COVID-19: Brand and Spending Insights

The Virus and Brands Conversation

Consumers tend to associate the risk of virus exposure with specific industry sectors or activities rather than with particular brands. For example, they see all cruise brands as carrying a high risk, but all local retail brands as being lower risk. That said, a study found that consumer concerns about virus exposure are lower with luxury and premium brands than with mass brands, across industry sectors, to a statistically significant degree.2 This difference may be due to a perception that these brands maintain a cleaner onsite environment. The data suggests that these brands may rebound a bit more quickly as the market recovers. For example, brand portfolio companies—whose brands range from mass to premium and luxury—that are faced with the challenge of buoying sales when we reach recovery may see more traction from efforts to advance sales of their more premium brands. (See Exhibit 5.)

Category Conversations

When we look at category spending in developed economies and compare data on online social listening sentiment with data on planned future spending, we see that negative net social sentiment prevails in almost half of all categories—including several categories in which consumers plan to increase their spending (a combination that yields “implicit winners”). (See Exhibit 8.) Relatively few categories—mostly ones related to health and financial responsibilities—have drawn both increased spending and neutral-to-positive chatter (a combination that produces “explicit winners”). For both implicit winners and explicit winners,  the current stage of the pandemic crisis is a time for companies to develop plans to capitalize on the incremental spending and engagement they are garnering with consumers in order to retain some of the favorable spending and consumer behavior in the post-COVID-19 that they are winning now. In the case of implicit winners, achieving this goal will call for some extra effort aimed at shifting the conversation to a more neutral or (better yet) positive tone.

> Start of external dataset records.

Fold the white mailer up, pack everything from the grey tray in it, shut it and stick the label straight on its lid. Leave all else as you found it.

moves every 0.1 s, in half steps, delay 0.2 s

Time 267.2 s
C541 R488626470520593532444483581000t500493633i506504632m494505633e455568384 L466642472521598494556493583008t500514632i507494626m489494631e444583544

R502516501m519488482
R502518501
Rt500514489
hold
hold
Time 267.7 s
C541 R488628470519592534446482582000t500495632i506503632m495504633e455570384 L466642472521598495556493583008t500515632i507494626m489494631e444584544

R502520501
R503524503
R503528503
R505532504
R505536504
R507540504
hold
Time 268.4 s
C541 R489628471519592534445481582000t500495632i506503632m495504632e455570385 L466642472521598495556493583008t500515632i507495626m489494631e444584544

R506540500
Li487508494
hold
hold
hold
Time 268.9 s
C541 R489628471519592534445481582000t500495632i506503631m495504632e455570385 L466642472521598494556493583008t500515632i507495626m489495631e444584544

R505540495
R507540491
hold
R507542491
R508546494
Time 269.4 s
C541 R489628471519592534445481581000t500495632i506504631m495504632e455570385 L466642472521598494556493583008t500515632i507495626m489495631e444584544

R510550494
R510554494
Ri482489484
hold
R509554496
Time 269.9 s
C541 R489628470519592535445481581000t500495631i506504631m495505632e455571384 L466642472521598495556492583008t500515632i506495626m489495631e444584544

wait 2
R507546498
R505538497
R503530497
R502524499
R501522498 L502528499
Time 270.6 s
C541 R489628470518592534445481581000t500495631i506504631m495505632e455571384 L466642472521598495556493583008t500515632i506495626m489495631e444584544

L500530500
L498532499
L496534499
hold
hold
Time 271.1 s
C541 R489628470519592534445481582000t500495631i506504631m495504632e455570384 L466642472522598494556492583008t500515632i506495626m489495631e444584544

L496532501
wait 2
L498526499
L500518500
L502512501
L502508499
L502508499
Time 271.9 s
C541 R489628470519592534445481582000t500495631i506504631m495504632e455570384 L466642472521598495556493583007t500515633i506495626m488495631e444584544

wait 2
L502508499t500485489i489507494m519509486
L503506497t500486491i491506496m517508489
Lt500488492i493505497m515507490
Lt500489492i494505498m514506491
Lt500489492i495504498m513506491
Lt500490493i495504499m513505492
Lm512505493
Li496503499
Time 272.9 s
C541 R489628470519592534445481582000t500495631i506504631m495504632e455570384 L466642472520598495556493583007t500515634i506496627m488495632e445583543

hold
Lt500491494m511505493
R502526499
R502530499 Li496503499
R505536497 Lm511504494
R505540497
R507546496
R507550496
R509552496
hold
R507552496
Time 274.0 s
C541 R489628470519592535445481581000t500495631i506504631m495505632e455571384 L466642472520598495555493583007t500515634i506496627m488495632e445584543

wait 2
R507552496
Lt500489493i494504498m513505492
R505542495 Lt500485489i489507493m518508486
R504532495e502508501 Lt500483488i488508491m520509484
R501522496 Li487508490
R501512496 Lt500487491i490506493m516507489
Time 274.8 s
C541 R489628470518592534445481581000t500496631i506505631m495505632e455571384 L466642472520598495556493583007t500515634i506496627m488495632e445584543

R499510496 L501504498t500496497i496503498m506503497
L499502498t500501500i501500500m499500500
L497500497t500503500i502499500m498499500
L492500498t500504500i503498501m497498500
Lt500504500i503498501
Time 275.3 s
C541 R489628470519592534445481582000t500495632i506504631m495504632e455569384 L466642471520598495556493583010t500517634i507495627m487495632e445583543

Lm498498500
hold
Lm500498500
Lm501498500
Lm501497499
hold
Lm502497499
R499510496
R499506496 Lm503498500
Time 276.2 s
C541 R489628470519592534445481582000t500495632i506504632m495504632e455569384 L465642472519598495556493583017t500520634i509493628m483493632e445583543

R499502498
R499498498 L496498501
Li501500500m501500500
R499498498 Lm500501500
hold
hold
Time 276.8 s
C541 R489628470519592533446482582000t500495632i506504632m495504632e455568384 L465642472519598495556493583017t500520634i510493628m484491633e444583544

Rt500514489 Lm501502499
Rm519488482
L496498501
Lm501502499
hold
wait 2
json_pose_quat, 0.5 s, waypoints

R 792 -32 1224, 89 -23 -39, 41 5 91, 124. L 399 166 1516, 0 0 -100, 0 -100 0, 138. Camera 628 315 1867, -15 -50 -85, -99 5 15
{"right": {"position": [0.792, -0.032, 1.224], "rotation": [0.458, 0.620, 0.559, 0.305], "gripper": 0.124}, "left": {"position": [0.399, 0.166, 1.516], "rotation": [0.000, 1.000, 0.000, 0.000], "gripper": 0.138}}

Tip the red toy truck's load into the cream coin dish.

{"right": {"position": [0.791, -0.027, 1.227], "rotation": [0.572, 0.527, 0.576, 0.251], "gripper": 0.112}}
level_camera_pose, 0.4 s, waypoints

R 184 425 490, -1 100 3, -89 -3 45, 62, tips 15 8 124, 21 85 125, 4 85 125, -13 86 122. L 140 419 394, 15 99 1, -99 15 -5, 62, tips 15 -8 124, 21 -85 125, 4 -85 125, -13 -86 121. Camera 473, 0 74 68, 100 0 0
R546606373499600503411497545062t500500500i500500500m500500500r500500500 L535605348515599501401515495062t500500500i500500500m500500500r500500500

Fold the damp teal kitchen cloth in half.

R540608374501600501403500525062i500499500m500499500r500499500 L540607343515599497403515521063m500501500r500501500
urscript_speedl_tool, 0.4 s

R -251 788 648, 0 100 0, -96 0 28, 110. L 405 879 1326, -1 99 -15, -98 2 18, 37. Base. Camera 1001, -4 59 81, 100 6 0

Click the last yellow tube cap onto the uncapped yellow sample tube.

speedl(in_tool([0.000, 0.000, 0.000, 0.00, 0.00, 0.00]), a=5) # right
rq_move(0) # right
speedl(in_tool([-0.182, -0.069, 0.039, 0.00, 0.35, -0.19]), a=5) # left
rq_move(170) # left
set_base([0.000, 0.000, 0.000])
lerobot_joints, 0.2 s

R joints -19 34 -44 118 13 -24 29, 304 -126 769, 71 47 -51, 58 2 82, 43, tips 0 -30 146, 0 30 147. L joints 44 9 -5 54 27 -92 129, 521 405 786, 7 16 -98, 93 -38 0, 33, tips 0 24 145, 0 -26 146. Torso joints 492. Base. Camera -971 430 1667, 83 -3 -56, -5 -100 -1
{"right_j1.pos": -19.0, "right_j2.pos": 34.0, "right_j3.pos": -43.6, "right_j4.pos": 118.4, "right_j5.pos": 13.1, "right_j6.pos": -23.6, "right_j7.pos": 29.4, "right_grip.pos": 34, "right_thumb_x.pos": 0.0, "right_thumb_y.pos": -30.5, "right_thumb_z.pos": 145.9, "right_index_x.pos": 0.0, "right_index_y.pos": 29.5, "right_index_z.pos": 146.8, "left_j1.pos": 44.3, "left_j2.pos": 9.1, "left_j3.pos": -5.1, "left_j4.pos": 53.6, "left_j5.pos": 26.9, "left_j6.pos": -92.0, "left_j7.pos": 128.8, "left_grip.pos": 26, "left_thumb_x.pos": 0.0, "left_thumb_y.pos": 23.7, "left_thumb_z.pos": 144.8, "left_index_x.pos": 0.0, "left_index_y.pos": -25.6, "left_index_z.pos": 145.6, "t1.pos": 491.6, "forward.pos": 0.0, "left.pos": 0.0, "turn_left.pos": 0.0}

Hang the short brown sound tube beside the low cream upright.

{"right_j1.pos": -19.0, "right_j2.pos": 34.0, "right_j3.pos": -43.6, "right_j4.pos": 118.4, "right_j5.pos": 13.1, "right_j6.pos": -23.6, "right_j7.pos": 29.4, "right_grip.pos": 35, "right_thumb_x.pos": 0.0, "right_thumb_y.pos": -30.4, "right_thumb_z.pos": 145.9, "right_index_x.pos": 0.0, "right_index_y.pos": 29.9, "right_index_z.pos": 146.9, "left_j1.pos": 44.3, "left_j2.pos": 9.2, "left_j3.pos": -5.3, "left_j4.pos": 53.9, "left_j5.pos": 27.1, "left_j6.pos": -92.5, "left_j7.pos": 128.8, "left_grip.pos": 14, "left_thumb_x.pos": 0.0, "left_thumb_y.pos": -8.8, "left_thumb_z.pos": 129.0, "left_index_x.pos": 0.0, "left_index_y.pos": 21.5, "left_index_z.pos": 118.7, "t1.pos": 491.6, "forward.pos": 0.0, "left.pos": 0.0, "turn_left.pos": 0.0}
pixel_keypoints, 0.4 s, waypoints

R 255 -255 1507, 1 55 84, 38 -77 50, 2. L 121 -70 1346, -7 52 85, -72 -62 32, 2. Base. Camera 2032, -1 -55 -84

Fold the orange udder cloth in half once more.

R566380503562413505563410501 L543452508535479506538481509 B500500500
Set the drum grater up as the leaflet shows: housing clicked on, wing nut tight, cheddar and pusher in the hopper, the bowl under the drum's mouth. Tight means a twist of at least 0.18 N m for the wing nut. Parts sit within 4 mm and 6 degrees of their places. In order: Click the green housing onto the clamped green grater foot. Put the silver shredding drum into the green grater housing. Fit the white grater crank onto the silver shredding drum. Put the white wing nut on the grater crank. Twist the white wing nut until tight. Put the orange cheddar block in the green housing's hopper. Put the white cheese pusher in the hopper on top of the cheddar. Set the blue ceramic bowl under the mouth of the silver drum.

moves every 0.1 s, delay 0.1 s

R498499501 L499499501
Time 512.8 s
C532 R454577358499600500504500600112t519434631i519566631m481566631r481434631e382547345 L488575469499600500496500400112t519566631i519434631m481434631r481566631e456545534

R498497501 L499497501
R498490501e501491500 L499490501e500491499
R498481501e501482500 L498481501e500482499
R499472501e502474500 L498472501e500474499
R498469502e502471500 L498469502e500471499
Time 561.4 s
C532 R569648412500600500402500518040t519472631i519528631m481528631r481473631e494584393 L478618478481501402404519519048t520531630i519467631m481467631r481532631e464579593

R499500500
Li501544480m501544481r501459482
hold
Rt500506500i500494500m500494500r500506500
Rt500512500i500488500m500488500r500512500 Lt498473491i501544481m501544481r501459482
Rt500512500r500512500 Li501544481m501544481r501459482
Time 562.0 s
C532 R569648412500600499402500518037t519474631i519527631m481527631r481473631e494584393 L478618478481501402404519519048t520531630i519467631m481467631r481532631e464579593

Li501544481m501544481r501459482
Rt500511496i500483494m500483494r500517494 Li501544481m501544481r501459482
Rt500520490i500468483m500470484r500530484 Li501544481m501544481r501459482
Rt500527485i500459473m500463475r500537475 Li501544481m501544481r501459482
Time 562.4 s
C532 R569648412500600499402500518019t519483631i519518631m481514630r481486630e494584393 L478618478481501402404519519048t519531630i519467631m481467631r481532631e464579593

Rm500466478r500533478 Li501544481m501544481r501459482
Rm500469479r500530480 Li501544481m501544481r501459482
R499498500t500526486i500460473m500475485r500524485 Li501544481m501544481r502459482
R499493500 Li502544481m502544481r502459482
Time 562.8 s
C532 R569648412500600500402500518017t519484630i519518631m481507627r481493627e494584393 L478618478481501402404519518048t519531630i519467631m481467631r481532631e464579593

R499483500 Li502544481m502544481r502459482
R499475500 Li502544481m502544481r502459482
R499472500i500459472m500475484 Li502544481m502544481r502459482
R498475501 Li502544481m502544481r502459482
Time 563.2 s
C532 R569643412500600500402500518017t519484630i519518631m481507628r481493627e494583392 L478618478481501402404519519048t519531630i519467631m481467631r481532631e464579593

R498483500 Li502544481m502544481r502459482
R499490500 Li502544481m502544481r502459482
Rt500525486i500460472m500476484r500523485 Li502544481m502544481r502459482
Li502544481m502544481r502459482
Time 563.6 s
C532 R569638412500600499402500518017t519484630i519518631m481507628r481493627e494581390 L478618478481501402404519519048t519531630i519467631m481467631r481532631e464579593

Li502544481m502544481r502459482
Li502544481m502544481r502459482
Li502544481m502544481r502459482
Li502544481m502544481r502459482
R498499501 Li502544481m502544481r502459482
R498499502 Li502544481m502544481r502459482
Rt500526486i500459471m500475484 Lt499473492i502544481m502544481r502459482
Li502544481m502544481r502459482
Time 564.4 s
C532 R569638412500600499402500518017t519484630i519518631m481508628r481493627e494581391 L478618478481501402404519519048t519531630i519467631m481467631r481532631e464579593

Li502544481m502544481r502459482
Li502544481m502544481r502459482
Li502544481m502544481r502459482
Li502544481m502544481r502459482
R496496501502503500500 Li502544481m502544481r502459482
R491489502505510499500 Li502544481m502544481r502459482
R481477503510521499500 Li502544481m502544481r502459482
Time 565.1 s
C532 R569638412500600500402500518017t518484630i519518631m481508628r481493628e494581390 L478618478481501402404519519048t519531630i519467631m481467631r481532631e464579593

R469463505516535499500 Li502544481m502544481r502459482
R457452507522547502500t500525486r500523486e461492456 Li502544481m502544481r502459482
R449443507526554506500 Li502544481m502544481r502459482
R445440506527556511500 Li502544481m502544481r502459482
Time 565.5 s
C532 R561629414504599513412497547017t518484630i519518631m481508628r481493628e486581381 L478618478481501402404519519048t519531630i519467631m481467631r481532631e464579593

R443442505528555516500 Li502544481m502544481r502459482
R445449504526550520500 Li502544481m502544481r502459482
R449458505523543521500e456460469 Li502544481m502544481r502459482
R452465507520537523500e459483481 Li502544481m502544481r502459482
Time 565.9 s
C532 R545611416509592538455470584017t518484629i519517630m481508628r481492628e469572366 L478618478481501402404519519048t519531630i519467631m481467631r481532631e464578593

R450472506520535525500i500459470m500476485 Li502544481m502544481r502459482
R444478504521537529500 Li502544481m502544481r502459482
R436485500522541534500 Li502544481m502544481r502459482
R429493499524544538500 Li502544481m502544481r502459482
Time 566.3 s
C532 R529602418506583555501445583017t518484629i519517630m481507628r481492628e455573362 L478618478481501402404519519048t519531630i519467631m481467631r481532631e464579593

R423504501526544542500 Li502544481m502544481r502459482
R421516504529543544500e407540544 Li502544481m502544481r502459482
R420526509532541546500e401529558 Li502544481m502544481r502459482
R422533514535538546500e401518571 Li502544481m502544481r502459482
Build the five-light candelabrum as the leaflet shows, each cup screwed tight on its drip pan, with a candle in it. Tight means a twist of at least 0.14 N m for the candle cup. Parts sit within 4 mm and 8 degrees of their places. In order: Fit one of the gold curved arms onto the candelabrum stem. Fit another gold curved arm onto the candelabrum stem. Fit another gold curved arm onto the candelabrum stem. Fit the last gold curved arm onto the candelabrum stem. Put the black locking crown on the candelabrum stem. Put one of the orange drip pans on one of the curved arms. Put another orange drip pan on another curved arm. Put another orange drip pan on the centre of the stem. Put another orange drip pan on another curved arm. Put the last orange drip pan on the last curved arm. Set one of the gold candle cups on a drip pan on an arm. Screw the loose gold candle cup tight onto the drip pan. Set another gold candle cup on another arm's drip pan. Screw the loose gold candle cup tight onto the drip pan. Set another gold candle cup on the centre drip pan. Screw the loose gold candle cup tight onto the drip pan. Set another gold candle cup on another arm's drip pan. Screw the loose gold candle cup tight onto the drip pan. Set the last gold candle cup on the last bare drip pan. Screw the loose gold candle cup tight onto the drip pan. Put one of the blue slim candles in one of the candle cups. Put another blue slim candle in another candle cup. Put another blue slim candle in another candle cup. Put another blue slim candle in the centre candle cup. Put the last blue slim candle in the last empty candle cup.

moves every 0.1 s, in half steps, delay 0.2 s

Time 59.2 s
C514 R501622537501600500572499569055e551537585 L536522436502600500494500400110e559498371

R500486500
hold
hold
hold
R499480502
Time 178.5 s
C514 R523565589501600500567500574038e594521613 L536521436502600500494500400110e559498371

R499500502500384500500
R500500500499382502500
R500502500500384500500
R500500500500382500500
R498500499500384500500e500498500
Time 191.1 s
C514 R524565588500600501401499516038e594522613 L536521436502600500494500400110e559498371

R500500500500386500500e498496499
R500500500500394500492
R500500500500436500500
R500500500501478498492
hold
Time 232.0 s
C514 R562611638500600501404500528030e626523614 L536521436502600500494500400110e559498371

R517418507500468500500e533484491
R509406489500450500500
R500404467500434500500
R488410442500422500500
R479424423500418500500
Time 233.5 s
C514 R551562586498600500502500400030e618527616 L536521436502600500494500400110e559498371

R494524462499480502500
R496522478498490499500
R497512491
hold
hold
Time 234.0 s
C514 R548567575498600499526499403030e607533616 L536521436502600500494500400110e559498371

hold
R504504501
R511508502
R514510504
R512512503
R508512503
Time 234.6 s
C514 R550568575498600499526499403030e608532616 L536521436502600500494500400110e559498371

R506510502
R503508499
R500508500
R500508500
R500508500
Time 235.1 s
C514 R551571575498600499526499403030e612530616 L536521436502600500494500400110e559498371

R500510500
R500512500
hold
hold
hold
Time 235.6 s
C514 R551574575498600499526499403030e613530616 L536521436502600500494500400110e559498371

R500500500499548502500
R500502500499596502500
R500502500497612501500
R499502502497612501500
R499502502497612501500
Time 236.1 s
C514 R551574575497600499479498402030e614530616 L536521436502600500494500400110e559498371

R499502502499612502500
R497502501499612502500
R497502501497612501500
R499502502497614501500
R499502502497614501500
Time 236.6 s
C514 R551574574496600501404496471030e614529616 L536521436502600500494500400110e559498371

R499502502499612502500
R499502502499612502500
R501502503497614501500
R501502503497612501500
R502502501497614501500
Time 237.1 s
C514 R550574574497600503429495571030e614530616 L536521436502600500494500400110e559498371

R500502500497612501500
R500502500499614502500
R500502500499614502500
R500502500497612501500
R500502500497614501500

Many of the categories marked by neutral or positive conversations but lower planned spending may be building pent-up demand during this period. Consequently, developing plans to engage consumers now and to activate that demand as soon as possible could pay dividends later. The categories with lower planned spending and negative conversations (which are characterized as “vulnerable”) are the ones that will require the most comprehensive and thoughtful plan to endure this potentially protracted period of demand softness and eventually rebuild consumer engagement and trust. Among the categories that qualify as vulnerable are travel, public transportation, and out-of-home entertainment and eating.